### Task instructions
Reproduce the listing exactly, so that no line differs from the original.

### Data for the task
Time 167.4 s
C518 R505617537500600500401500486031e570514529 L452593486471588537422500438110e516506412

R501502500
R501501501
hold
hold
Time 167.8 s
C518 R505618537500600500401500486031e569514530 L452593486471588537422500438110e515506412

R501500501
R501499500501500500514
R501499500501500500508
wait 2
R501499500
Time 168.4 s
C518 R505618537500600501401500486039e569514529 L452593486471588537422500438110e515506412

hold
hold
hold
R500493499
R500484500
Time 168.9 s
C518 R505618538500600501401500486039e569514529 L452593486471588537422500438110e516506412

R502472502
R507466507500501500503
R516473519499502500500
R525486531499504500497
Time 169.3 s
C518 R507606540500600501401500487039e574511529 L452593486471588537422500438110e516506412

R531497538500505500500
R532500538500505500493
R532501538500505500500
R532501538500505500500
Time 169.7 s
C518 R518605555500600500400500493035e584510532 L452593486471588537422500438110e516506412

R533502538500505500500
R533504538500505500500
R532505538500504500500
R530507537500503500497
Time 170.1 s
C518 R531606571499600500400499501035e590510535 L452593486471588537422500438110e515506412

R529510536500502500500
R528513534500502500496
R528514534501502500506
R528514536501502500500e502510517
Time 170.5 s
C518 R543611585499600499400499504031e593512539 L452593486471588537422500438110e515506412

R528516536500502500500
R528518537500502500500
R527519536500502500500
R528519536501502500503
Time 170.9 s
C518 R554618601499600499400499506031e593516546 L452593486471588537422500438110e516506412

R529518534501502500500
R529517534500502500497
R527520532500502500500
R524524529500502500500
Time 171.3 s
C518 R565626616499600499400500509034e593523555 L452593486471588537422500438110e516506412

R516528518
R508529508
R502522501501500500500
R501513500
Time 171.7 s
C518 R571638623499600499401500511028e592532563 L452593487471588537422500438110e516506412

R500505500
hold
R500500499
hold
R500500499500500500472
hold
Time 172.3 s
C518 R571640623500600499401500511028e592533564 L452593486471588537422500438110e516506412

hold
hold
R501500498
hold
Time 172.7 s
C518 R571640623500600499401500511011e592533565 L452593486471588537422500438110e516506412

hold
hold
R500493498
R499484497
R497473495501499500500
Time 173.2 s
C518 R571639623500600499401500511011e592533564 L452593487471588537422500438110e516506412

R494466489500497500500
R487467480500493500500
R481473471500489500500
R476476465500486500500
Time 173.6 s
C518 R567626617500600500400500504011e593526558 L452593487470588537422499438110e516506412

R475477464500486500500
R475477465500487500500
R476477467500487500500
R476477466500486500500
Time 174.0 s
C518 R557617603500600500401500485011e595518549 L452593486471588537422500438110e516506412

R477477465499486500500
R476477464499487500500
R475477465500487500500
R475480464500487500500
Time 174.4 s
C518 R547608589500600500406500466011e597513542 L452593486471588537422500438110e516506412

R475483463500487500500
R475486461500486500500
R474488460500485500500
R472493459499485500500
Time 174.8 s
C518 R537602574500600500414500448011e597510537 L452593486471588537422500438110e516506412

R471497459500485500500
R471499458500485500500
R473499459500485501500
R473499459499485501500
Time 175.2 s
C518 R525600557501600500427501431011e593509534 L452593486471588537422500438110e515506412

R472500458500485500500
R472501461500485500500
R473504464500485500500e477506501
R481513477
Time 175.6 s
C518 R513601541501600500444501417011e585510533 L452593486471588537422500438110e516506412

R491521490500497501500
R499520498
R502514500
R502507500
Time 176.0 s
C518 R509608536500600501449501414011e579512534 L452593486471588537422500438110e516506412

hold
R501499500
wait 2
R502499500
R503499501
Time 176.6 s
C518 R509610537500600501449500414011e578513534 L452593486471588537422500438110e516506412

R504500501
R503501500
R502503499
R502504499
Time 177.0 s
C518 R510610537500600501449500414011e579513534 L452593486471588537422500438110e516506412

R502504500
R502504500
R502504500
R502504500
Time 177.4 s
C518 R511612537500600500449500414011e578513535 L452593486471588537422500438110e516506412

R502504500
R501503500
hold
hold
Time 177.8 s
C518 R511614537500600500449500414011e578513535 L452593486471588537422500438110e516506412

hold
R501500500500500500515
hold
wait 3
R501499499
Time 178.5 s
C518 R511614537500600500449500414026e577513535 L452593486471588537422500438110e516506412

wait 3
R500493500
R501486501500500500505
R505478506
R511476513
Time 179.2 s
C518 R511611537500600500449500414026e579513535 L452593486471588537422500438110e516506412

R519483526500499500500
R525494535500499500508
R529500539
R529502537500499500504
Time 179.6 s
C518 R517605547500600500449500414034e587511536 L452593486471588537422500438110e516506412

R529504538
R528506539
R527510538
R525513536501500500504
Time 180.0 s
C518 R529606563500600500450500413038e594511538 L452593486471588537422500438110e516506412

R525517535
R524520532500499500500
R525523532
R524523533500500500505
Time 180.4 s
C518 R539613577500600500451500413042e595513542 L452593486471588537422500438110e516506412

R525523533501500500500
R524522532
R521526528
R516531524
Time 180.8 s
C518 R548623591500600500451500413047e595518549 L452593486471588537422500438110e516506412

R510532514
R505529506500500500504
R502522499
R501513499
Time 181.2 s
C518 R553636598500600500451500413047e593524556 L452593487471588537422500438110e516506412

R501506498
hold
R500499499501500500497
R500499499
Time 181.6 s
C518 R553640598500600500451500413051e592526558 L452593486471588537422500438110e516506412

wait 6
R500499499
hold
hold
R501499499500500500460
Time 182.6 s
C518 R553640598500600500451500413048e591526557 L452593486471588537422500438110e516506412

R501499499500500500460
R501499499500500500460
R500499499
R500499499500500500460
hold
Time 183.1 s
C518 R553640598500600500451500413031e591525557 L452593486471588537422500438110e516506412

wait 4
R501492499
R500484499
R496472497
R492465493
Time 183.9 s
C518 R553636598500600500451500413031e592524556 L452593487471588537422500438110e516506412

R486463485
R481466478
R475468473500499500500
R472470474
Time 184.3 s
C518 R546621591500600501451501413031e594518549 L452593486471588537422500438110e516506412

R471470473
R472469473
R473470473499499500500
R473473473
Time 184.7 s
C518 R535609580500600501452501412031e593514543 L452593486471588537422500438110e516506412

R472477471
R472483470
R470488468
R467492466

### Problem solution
Time 167.4 s
C518 R505617537500600500401500486031e570514529 L452593486471588537422500438110e516506412

R501502500
R501501501
hold
hold
Time 167.8 s
C518 R505618537500600500401500486031e569514530 L452593486471588537422500438110e515506412

R501500501
R501499500501500500514
R501499500501500500508
wait 2
R501499500
Time 168.4 s
C518 R505618537500600501401500486039e569514529 L452593486471588537422500438110e515506412

hold
hold
hold
R500493499
R500484500
Time 168.9 s
C518 R505618538500600501401500486039e569514529 L452593486471588537422500438110e516506412

R502472502
R507466507500501500503
R516473519499502500500
R525486531499504500497
Time 169.3 s
C518 R507606540500600501401500487039e574511529 L452593486471588537422500438110e516506412

R531497538500505500500
R532500538500505500493
R532501538500505500500
R532501538500505500500
Time 169.7 s
C518 R518605555500600500400500493035e584510532 L452593486471588537422500438110e516506412

R533502538500505500500
R533504538500505500500
R532505538500504500500
R530507537500503500497
Time 170.1 s
C518 R531606571499600500400499501035e590510535 L452593486471588537422500438110e515506412

R529510536500502500500
R528513534500502500496
R528514534501502500506
R528514536501502500500e502510517
Time 170.5 s
C518 R543611585499600499400499504031e593512539 L452593486471588537422500438110e515506412

R528516536500502500500
R528518537500502500500
R527519536500502500500
R528519536501502500503
Time 170.9 s
C518 R554618601499600499400499506031e593516546 L452593486471588537422500438110e516506412

R529518534501502500500
R529517534500502500497
R527520532500502500500
R524524529500502500500
Time 171.3 s
C518 R565626616499600499400500509034e593523555 L452593486471588537422500438110e516506412

R516528518
R508529508
R502522501501500500500
R501513500
Time 171.7 s
C518 R571638623499600499401500511028e592532563 L452593487471588537422500438110e516506412

R500505500
hold
R500500499
hold
R500500499500500500472
hold
Time 172.3 s
C518 R571640623500600499401500511028e592533564 L452593486471588537422500438110e516506412

hold
hold
R501500498
hold
Time 172.7 s
C518 R571640623500600499401500511011e592533565 L452593486471588537422500438110e516506412

hold
hold
R500493498
R499484497
R497473495501499500500
Time 173.2 s
C518 R571639623500600499401500511011e592533564 L452593487471588537422500438110e516506412

R494466489500497500500
R487467480500493500500
R481473471500489500500
R476476465500486500500
Time 173.6 s
C518 R567626617500600500400500504011e593526558 L452593487470588537422499438110e516506412

R475477464500486500500
R475477465500487500500
R476477467500487500500
R476477466500486500500
Time 174.0 s
C518 R557617603500600500401500485011e595518549 L452593486471588537422500438110e516506412

R477477465499486500500
R476477464499487500500
R475477465500487500500
R475480464500487500500
Time 174.4 s
C518 R547608589500600500406500466011e597513542 L452593486471588537422500438110e516506412

R475483463500487500500
R475486461500486500500
R474488460500485500500
R472493459499485500500
Time 174.8 s
C518 R537602574500600500414500448011e597510537 L452593486471588537422500438110e516506412

R471497459500485500500
R471499458500485500500
R473499459500485501500
R473499459499485501500
Time 175.2 s
C518 R525600557501600500427501431011e593509534 L452593486471588537422500438110e515506412

R472500458500485500500
R472501461500485500500
R473504464500485500500e477506501
R481513477
Time 175.6 s
C518 R513601541501600500444501417011e585510533 L452593486471588537422500438110e516506412

R491521490500497501500
R499520498
R502514500
R502507500
Time 176.0 s
C518 R509608536500600501449501414011e579512534 L452593486471588537422500438110e516506412

hold
R501499500
wait 2
R502499500
R503499501
Time 176.6 s
C518 R509610537500600501449500414011e578513534 L452593486471588537422500438110e516506412

R504500501
R503501500
R502503499
R502504499
Time 177.0 s
C518 R510610537500600501449500414011e579513534 L452593486471588537422500438110e516506412

R502504500
R502504500
R502504500
R502504500
Time 177.4 s
C518 R511612537500600500449500414011e578513535 L452593486471588537422500438110e516506412

R502504500
R501503500
hold
hold
Time 177.8 s
C518 R511614537500600500449500414011e578513535 L452593486471588537422500438110e516506412

hold
R501500500500500500515
hold
wait 3
R501499499
Time 178.5 s
C518 R511614537500600500449500414026e577513535 L452593486471588537422500438110e516506412

wait 3
R500493500
R501486501500500500505
R505478506
R511476513
Time 179.2 s
C518 R511611537500600500449500414026e579513535 L452593486471588537422500438110e516506412

R519483526500499500500
R525494535500499500508
R529500539
R529502537500499500504
Time 179.6 s
C518 R517605547500600500449500414034e587511536 L452593486471588537422500438110e516506412

R529504538
R528506539
R527510538
R525513536501500500504
Time 180.0 s
C518 R529606563500600500450500413038e594511538 L452593486471588537422500438110e516506412

R525517535
R524520532500499500500
R525523532
R524523533500500500505
Time 180.4 s
C518 R539613577500600500451500413042e595513542 L452593486471588537422500438110e516506412

R525523533501500500500
R524522532
R521526528
R516531524
Time 180.8 s
C518 R548623591500600500451500413047e595518549 L452593486471588537422500438110e516506412

R510532514
R505529506500500500504
R502522499
R501513499
Time 181.2 s
C518 R553636598500600500451500413047e593524556 L452593487471588537422500438110e516506412

R501506498
hold
R500499499501500500497
R500499499
Time 181.6 s
C518 R553640598500600500451500413051e592526558 L452593486471588537422500438110e516506412

wait 6
R500499499
hold
hold
R501499499500500500460
Time 182.6 s
C518 R553640598500600500451500413048e591526557 L452593486471588537422500438110e516506412

R501499499500500500460
R501499499500500500460
R500499499
R500499499500500500460
hold
Time 183.1 s
C518 R553640598500600500451500413031e591525557 L452593486471588537422500438110e516506412

wait 4
R501492499
R500484499
R496472497
R492465493
Time 183.9 s
C518 R553636598500600500451500413031e592524556 L452593487471588537422500438110e516506412

R486463485
R481466478
R475468473500499500500
R472470474
Time 184.3 s
C518 R546621591500600501451501413031e594518549 L452593486471588537422500438110e516506412

R471470473
R472469473
R473470473499499500500
R473473473
Time 184.7 s
C518 R535609580500600501452501412031e593514543 L452593486471588537422500438110e516506412

R472477471
R472483470
R470488468
R467492466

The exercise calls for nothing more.